[ExI] What is Grace?

Stefano Vaj stefano.vaj at gmail.com
Wed Mar 11 11:46:09 UTC 2009


On Wed, Mar 11, 2009 at 3:13 AM, Damien Broderick <thespike at satx.rr.com> wrote:
> Two problems (at least, beyond the "don't be bloody ridiculous" objection
> from almost everyone else out there):
> This "medicalizes" crime. That might be justified, but many will see the
> suggestion as an affront.
> And this is a really powerful memetic way to contaminate cryonic suspension
> with the taint of punishment and murder.
> You might, though, get away with doing it *after* cryonics is accepted
> widely, *then* conscripting it as a replacement for judicial life-taking.
> Other than that, it's a quite elegant way to use cryonics, since for many
> pro-execution people it can be sold as the moral equivalent of death and for
> anti-execution people the moral equivalent of life imprisonment. But the
> former might balk at paying indefinitely for someone they want snuffed out,
> while the latter might see it as either judicial murder in disguise or as a
> sort of soft option once recovery has been demonstrated.

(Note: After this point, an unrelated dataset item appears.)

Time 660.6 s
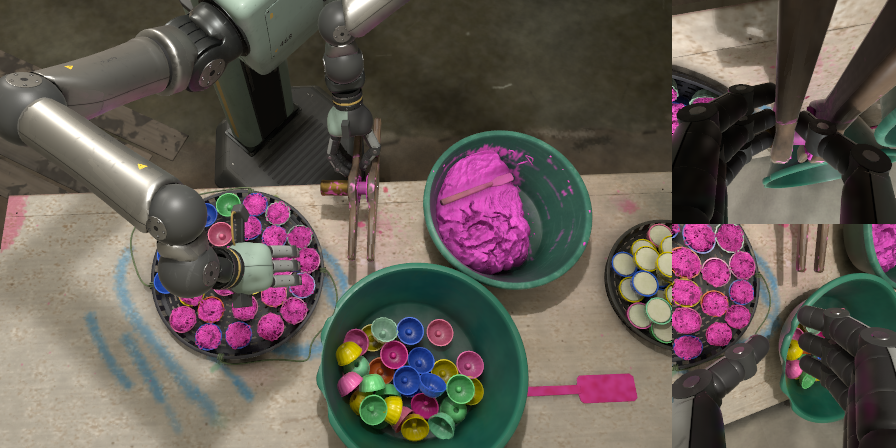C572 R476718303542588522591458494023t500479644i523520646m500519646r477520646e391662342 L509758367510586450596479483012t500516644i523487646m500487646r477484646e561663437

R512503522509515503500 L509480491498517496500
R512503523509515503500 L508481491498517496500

You steal a few objection from my lips.

But then I have some additional ones.

I have the feeling that especially in the US many "hardliners" see
criminal sentences as a form of biblical retribution ("you did the
crime, you do the time"), and the convicted felon as a sinner; while
many "softliner" see the convicted felon as a sick person in need of
psychiatric help.

Actually, while criminal punishments may *also* offer some moral
satisfaction to the victim and appease the moral outrage of the
public, its essential purpose is to deter a number of behaviours -
sometimes rather exotic and not necessarily "immoral" but for the fact
of being illegal - from being adopted by *rational* deciders (who are
supposed to compare the expected dividends against the likely sentence
multiplied the changes of being caught red-handed).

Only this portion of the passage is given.